Prediction and the confusion matrix are:
tree.oj.pred <- predict(tree.oj.model, oj.test, type = "class")
table(tree.oj.pred, oj.test$Purchase)
##
## tree.oj.pred CH MM
## CH 150 34
## MM 16 70
\[Test Error rate = 1 - (150 + 70)/270 = 0.18518519\]
We can say the test error rate would be 18.5% (approximately).
cv.tree() function to the training set in order to determine the optimal tree size.Apply prune.misclass to the `cv.tree() function in order to determine the classification error rate.
set.seed(2)
cv.tree.model <- cv.tree(tree.oj.model, K = 10, FUN = prune.misclass)
cv.tree.model
## $size
## [1] 8 5 3 2 1
##
## $dev
## [1] 138 138 162 165 313
##
## $k
## [1] -Inf 0 8 11 154
##
## $method
## [1] "misclass"
##
## attr(,"class")
## [1] "prune" "tree.sequence"
#Construct the data frame with deviance and size
df.cv.oj <- data.frame(Tree.Size = cv.tree.model$size,
CV.Error = cv.tree.model$dev/nrow(oj.train))
#Find the minimum Error rate
df.cv.oj <- mutate(df.cv.oj, min.cv.error = as.numeric(min(CV.Error) == CV.Error))
##Use the ggplot
ggplot(df.cv.oj, aes(x = Tree.Size, y = CV.Error)) +
geom_line(col = "black") +
geom_point(size = 2, aes(col = factor(min.cv.error))) +
scale_x_continuous(breaks = seq(1, 10, 1)) +
scale_y_continuous(labels = scales::percent_format()) +
scale_color_manual(values = c("green", "red")) +
theme(panel.background = element_rect(fill = 'white', colour = 'red'), legend.position = "none") +
labs(title = "OJ Dataset - Cross Validation",
x = "Tree size",
y = "CV - Error")
From the above (g) cross-validation tree plot, we find out tree terminal nodes 5 and 8 have the same cross-validation error rate.
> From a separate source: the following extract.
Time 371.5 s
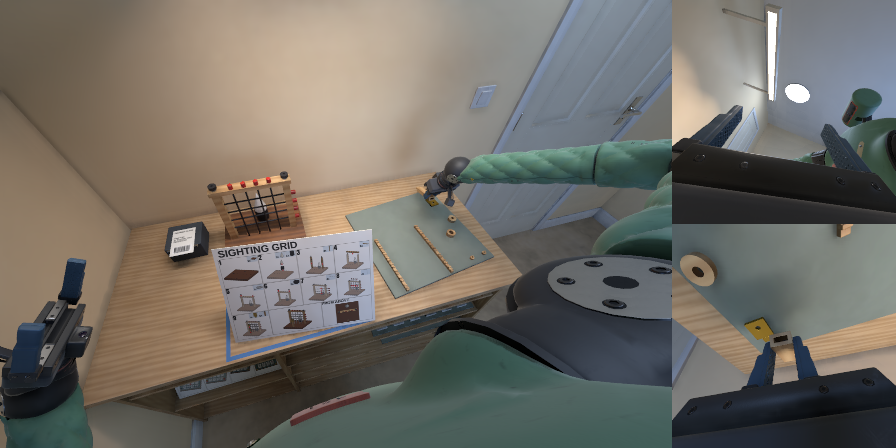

It is more obvious to select the model with 5 terminal nodes.
From the above cross-validation (h), the optimal tree size is 5.
prune.oj <- prune.misclass(tree.oj.model, best = 5)
plot(prune.oj)
text(prune.oj, pretty=0, cex = 0.5)
summary(tree.oj.model)
##
## Classification tree:
## tree(formula = Purchase ~ ., data = oj.train)
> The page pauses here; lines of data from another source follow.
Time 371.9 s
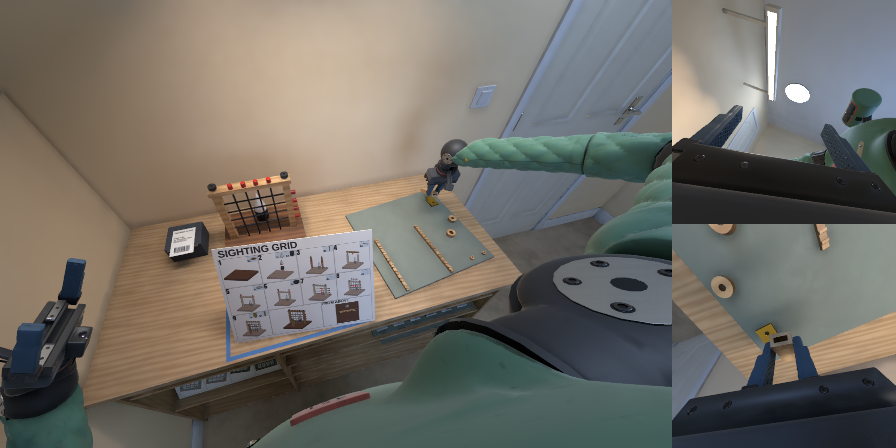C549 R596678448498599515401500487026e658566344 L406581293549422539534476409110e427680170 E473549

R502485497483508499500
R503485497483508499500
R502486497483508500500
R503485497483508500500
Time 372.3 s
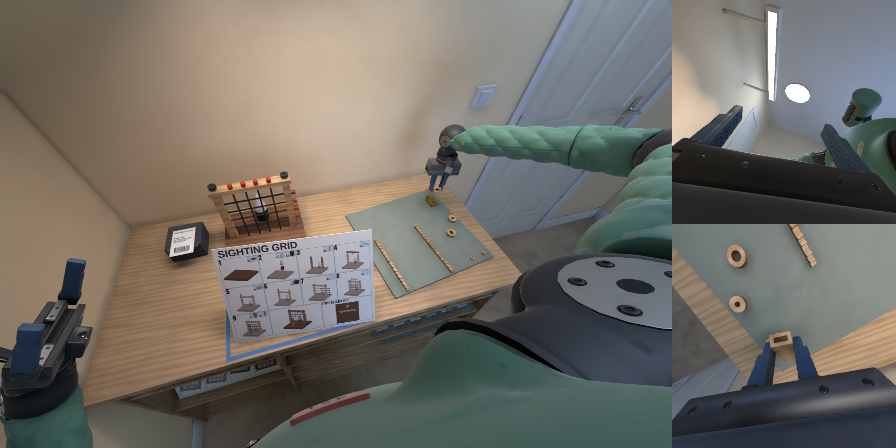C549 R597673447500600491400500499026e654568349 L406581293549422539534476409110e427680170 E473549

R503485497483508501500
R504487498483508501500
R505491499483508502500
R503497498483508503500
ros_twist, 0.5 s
## Variables actually used in tree construction:
## [1] "LoyalCH" "PriceDiff"
## Number of terminal nodes: 8
## Residual mean deviance: 0.7625 = 603.9 / 792
## Misclassification error rate: 0.165 = 132 / 800
summary(prune.oj)
##
## Classification tree:
## snip.tree(tree = tree.oj.model, nodes = c(4L, 7L))
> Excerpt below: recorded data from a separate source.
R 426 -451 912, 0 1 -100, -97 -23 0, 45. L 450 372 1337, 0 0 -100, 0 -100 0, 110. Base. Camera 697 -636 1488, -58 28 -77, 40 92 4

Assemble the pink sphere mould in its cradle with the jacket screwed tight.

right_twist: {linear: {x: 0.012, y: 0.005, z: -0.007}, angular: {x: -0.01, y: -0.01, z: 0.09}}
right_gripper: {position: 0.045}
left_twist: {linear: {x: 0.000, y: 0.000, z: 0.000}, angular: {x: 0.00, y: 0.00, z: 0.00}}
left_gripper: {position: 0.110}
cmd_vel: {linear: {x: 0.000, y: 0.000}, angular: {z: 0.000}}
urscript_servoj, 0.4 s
## Variables actually used in tree construction:
## [1] "LoyalCH" "PriceDiff"
## Number of terminal nodes: 5
## Residual mean deviance: 0.826 = 656.6 / 795
## Misclassification error rate: 0.165 = 132 / 800
Since both the cross-validation error rate is same for the nodes 5 and 8 (as determined in (h)), it looks like the training error rates are same when compared between pruned and unpruned trees.
mean(predict(tree.oj.model, type = "class", newdata = oj.test) != oj.test$Purchase)
## [1] 0.1851852
mean(predict(prune.oj, type = "class", newdata = oj.test) != oj.test$Purchase)
## [1] 0.1851852
Since both the cross-validation error rate is same for the nodes 5 and 8 (as determined in (h)), it looks like we have the same test error rates as well between the pruned and unpruned trees.